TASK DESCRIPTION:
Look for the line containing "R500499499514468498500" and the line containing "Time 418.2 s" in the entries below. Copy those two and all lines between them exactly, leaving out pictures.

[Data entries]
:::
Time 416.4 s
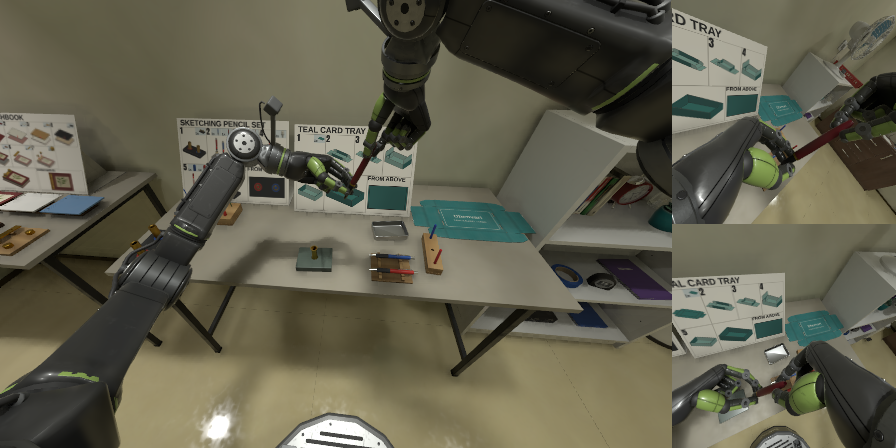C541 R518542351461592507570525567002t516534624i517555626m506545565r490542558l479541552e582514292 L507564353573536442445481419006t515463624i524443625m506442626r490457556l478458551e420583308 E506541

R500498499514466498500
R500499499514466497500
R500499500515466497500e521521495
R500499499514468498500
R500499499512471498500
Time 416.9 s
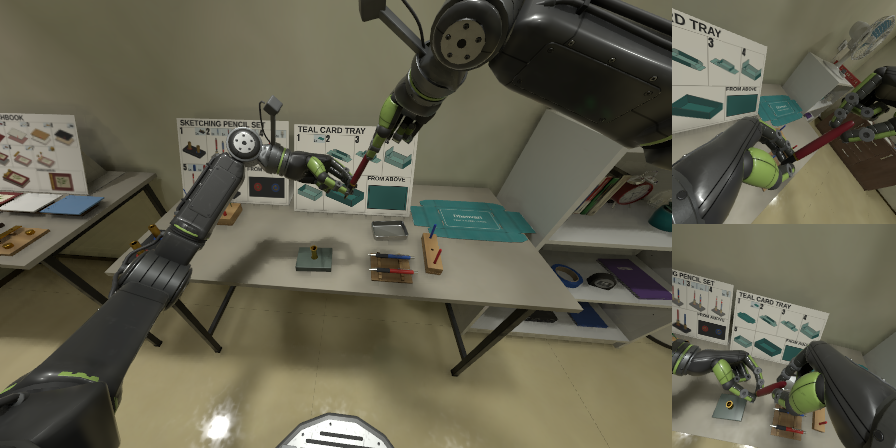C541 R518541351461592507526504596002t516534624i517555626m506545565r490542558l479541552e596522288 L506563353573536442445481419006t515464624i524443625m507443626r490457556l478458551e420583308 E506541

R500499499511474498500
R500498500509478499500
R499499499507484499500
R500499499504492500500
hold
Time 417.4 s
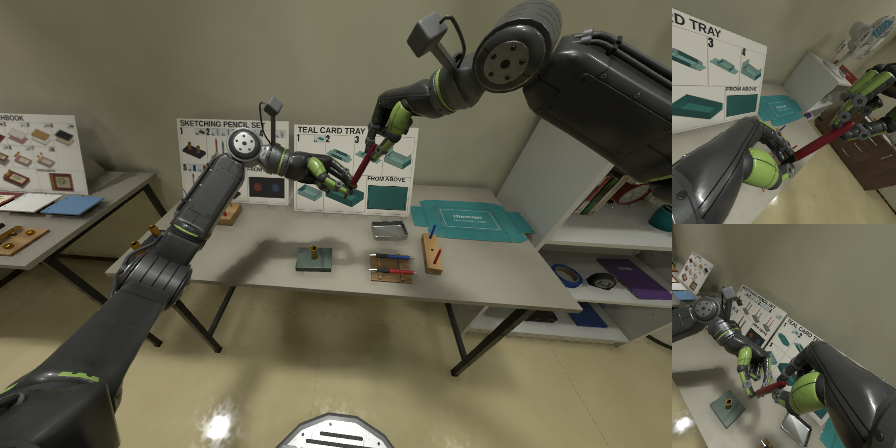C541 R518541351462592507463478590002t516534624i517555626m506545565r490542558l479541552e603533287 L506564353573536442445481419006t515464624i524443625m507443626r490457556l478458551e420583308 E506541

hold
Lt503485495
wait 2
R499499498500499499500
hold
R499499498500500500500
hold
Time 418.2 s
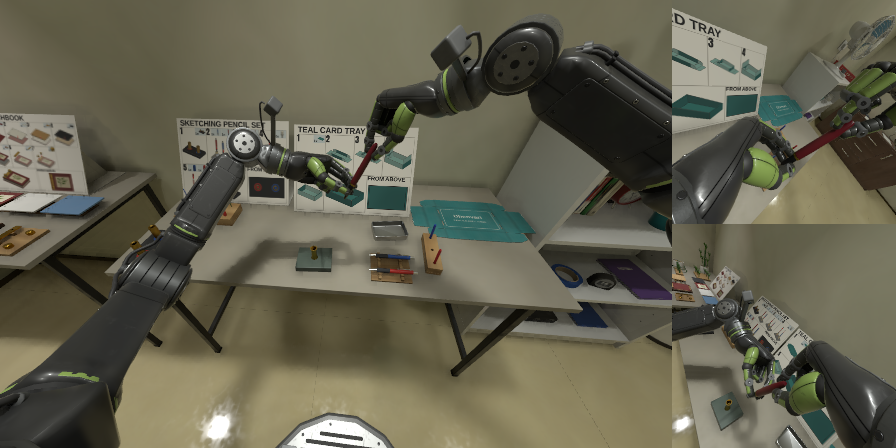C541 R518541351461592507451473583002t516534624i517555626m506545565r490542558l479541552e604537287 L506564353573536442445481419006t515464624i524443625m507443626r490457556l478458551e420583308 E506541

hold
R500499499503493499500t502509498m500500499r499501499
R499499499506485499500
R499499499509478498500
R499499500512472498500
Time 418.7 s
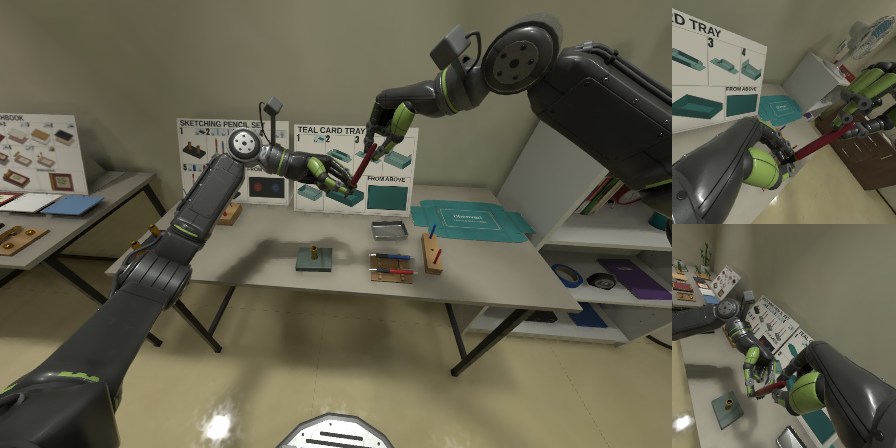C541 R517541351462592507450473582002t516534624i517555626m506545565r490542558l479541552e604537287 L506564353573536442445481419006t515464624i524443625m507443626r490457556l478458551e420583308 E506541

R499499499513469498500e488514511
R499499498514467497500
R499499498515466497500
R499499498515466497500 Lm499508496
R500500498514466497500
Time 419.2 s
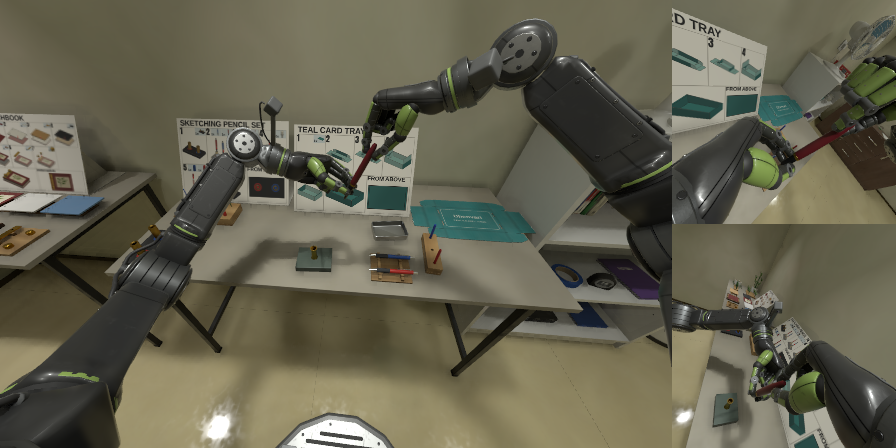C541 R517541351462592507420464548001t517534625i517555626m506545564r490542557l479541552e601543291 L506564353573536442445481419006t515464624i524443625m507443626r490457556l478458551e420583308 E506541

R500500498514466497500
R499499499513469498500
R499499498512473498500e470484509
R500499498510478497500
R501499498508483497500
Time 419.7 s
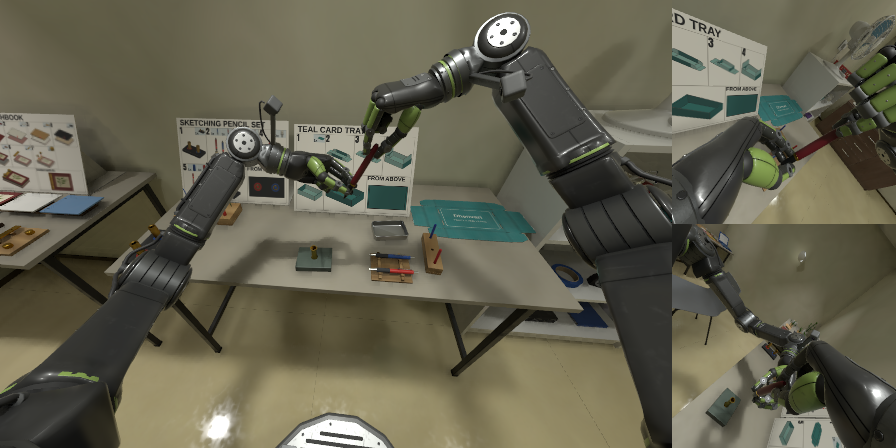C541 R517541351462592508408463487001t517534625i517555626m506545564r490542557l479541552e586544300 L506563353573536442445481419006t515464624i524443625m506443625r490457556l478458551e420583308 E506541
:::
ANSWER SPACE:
R500499499514468498500
R500499499512471498500
Time 416.9 s
C541 R518541351461592507526504596002t516534624i517555626m506545565r490542558l479541552e596522288 L506563353573536442445481419006t515464624i524443625m507443626r490457556l478458551e420583308 E506541

R500499499511474498500
R500498500509478499500
R499499499507484499500
R500499499504492500500
hold
Time 417.4 s
C541 R518541351462592507463478590002t516534624i517555626m506545565r490542558l479541552e603533287 L506564353573536442445481419006t515464624i524443625m507443626r490457556l478458551e420583308 E506541

hold
Lt503485495
wait 2
R499499498500499499500
hold
R499499498500500500500
hold
Time 418.2 s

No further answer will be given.